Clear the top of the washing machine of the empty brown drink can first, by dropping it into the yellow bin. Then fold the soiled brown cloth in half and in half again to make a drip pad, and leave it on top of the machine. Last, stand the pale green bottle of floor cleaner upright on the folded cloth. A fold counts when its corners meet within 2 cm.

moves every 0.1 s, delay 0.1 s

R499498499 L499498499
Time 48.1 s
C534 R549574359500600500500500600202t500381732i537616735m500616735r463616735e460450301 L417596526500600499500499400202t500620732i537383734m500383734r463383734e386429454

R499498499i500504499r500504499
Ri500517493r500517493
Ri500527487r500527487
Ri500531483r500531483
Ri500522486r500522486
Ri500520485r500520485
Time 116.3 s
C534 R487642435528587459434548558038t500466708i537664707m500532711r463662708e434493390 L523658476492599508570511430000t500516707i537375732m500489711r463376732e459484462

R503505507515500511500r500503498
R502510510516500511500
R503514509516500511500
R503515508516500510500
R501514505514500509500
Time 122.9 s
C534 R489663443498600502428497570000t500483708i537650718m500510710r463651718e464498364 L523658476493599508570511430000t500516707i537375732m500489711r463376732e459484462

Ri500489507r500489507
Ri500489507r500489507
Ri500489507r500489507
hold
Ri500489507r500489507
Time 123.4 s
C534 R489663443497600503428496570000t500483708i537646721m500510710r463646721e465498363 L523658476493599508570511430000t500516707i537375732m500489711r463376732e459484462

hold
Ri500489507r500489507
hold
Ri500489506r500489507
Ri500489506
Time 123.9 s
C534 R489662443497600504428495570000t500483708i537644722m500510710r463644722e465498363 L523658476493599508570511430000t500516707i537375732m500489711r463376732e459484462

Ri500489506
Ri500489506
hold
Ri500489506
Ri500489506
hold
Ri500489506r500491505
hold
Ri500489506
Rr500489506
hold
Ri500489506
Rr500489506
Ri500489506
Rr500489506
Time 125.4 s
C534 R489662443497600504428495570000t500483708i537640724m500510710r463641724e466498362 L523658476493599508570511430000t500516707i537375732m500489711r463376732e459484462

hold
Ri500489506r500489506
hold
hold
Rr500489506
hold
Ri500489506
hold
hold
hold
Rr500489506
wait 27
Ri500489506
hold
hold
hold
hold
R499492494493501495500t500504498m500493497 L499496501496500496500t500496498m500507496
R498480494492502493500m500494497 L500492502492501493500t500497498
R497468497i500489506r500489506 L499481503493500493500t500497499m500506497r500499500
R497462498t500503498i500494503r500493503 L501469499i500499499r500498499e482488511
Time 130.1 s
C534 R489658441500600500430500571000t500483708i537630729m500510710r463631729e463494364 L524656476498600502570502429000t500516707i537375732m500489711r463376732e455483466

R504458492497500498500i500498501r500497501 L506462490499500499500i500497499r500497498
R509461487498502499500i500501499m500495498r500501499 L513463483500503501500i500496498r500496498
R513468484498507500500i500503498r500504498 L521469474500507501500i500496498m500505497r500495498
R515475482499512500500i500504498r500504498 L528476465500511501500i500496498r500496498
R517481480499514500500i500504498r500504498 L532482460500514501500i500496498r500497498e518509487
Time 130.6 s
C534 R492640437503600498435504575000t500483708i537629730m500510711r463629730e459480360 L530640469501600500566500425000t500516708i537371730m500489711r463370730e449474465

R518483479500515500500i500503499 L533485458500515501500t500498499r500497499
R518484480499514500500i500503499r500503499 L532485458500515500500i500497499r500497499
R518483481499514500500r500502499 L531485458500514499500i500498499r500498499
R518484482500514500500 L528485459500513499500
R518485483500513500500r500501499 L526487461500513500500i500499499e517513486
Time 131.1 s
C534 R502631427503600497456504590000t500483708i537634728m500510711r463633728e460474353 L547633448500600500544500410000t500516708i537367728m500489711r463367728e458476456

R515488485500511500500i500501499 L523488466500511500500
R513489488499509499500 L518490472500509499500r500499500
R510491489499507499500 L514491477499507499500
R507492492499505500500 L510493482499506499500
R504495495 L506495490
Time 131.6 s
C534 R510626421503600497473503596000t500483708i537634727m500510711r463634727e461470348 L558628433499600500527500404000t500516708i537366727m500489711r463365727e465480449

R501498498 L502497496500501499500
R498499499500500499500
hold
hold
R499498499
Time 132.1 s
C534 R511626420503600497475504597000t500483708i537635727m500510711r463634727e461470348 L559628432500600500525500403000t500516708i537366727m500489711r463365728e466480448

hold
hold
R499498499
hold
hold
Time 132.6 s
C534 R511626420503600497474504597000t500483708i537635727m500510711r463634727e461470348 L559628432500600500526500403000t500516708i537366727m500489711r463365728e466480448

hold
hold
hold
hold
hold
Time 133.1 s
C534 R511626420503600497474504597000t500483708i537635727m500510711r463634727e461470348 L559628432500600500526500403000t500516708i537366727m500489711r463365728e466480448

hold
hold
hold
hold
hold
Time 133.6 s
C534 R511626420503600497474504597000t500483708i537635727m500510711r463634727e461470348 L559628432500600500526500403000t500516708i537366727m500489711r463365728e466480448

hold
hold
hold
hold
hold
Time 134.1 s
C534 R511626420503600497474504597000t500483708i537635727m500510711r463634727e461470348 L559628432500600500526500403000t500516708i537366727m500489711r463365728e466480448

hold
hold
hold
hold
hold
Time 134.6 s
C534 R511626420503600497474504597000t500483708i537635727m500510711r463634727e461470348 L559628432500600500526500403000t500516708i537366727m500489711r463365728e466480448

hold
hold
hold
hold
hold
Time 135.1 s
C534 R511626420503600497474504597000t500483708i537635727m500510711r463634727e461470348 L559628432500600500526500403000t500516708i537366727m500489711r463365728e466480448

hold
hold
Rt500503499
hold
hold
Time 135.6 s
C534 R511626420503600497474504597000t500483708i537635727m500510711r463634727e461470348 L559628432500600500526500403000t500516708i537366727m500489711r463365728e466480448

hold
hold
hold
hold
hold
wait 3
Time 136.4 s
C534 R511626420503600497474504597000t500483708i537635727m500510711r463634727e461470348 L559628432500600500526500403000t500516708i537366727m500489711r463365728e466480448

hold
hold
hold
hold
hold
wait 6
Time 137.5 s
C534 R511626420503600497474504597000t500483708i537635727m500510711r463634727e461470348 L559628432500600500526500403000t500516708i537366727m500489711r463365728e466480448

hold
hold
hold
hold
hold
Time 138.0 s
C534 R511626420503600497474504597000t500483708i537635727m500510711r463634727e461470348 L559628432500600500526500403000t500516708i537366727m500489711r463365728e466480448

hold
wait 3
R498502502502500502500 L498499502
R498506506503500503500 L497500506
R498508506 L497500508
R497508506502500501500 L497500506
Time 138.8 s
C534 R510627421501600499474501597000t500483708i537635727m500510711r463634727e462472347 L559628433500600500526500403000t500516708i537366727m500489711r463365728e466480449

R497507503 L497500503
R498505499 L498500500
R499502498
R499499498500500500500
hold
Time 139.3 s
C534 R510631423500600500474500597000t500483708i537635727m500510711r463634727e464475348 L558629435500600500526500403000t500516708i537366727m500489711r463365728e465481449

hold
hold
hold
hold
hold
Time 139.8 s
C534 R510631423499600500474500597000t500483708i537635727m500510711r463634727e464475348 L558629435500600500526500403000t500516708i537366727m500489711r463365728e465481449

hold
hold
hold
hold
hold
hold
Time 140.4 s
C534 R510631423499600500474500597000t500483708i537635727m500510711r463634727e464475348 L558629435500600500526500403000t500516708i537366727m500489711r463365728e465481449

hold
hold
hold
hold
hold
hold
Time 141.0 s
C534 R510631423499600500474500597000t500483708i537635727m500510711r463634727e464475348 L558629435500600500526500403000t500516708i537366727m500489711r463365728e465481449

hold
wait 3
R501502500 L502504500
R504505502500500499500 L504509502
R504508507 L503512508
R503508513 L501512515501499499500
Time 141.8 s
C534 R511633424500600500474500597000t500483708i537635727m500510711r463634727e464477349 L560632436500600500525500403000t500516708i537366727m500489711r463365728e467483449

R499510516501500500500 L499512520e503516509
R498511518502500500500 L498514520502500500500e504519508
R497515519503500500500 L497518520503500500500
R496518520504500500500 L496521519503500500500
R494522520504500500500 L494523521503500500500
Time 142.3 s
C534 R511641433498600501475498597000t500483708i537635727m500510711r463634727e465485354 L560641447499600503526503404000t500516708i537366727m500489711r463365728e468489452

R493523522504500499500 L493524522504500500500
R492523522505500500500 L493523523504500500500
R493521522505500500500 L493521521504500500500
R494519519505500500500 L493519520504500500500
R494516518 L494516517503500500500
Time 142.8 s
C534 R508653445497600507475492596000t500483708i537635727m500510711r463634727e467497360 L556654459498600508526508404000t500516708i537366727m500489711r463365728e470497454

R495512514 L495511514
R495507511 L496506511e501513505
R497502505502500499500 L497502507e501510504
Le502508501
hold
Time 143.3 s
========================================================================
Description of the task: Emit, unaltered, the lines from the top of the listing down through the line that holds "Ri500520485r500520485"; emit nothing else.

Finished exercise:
Clear the top of the washing machine of the empty brown drink can first, by dropping it into the yellow bin. Then fold the soiled brown cloth in half and in half again to make a drip pad, and leave it on top of the machine. Last, stand the pale green bottle of floor cleaner upright on the folded cloth. A fold counts when its corners meet within 2 cm.

moves every 0.1 s, delay 0.1 s

R499498499 L499498499
Time 48.1 s
C534 R549574359500600500500500600202t500381732i537616735m500616735r463616735e460450301 L417596526500600499500499400202t500620732i537383734m500383734r463383734e386429454

R499498499i500504499r500504499
Ri500517493r500517493
Ri500527487r500527487
Ri500531483r500531483
Ri500522486r500522486
Ri500520485r500520485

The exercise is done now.